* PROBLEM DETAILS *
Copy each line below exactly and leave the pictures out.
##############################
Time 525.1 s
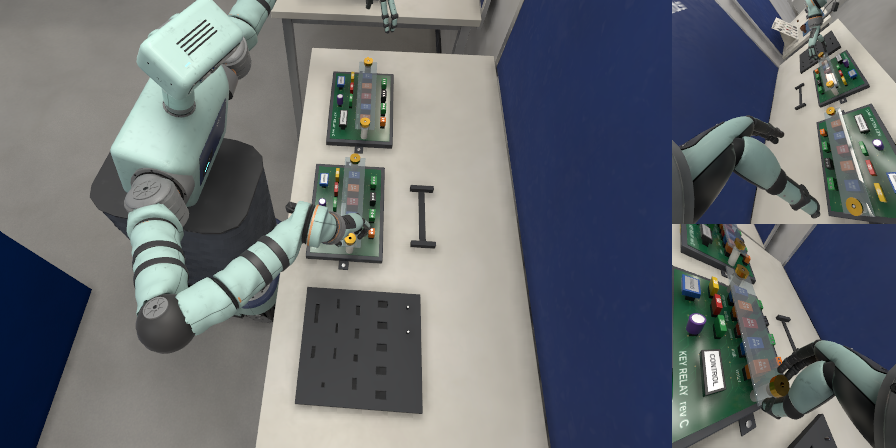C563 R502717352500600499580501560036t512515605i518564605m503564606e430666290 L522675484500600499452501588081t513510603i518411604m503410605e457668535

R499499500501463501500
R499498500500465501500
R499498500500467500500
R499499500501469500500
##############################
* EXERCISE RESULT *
Time 525.1 s
C563 R502717352500600499580501560036t512515605i518564605m503564606e430666290 L522675484500600499452501588081t513510603i518411604m503410605e457668535

R499499500501463501500
R499498500500465501500
R499498500500467500500
R499499500501469500500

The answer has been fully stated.